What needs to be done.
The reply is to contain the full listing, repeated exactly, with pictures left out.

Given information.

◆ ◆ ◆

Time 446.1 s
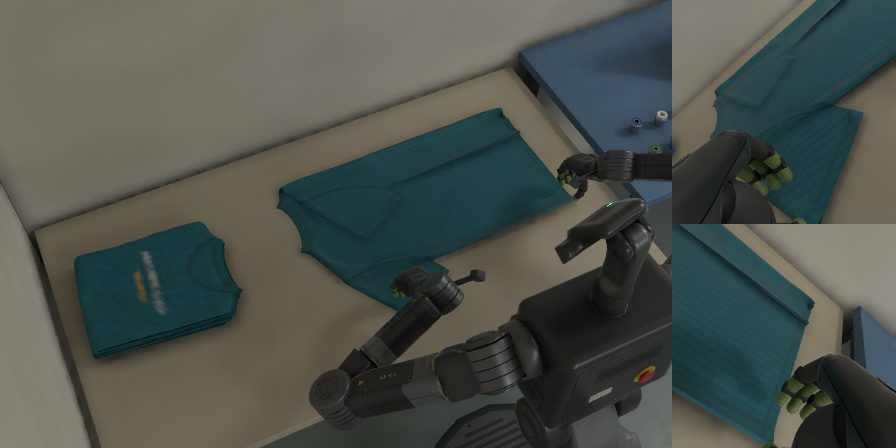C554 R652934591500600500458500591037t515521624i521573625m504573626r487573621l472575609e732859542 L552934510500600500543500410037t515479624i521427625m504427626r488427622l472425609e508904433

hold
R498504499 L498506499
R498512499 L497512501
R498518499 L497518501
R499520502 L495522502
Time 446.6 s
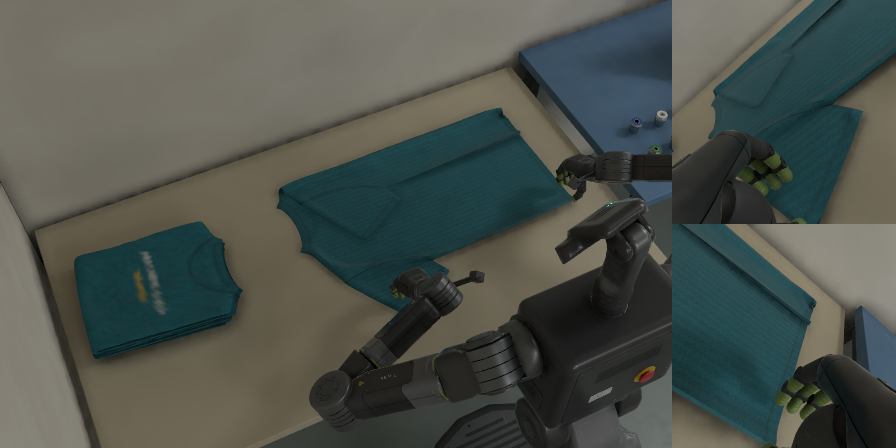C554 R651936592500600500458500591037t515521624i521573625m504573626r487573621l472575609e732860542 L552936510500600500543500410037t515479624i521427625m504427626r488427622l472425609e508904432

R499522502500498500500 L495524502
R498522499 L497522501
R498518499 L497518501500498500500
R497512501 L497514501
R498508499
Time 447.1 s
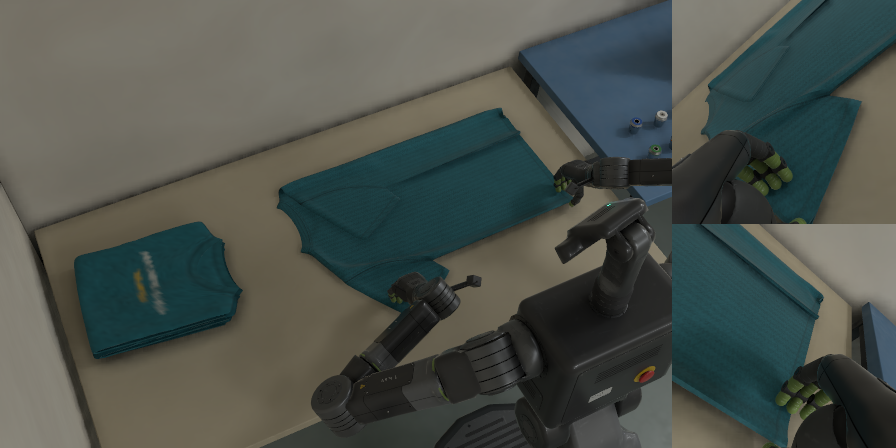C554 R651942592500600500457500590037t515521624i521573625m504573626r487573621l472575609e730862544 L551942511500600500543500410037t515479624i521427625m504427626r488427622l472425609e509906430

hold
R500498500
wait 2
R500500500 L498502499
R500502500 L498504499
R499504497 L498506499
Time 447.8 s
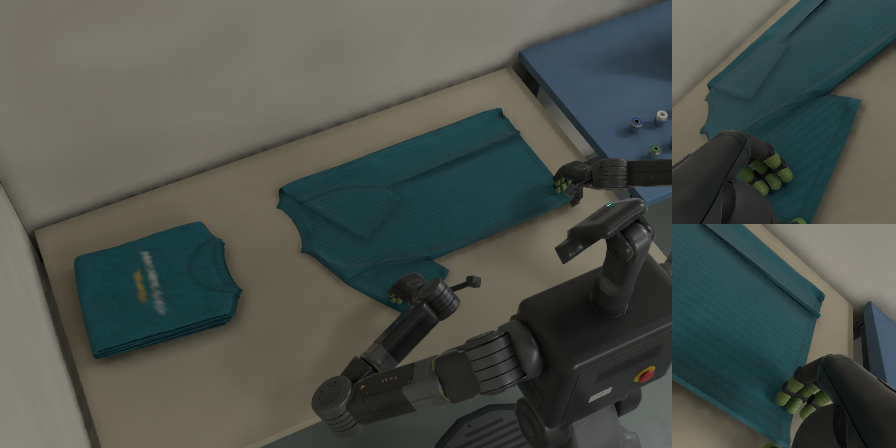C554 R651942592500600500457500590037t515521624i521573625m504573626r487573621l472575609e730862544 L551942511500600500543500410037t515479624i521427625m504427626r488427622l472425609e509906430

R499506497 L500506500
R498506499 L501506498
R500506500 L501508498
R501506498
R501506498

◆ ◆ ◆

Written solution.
Time 446.1 s
C554 R652934591500600500458500591037t515521624i521573625m504573626r487573621l472575609e732859542 L552934510500600500543500410037t515479624i521427625m504427626r488427622l472425609e508904433

hold
R498504499 L498506499
R498512499 L497512501
R498518499 L497518501
R499520502 L495522502
Time 446.6 s
C554 R651936592500600500458500591037t515521624i521573625m504573626r487573621l472575609e732860542 L552936510500600500543500410037t515479624i521427625m504427626r488427622l472425609e508904432

R499522502500498500500 L495524502
R498522499 L497522501
R498518499 L497518501500498500500
R497512501 L497514501
R498508499
Time 447.1 s
C554 R651942592500600500457500590037t515521624i521573625m504573626r487573621l472575609e730862544 L551942511500600500543500410037t515479624i521427625m504427626r488427622l472425609e509906430

hold
R500498500
wait 2
R500500500 L498502499
R500502500 L498504499
R499504497 L498506499
Time 447.8 s
C554 R651942592500600500457500590037t515521624i521573625m504573626r487573621l472575609e730862544 L551942511500600500543500410037t515479624i521427625m504427626r488427622l472425609e509906430

R499506497 L500506500
R498506499 L501506498
R500506500 L501508498
R501506498
R501506498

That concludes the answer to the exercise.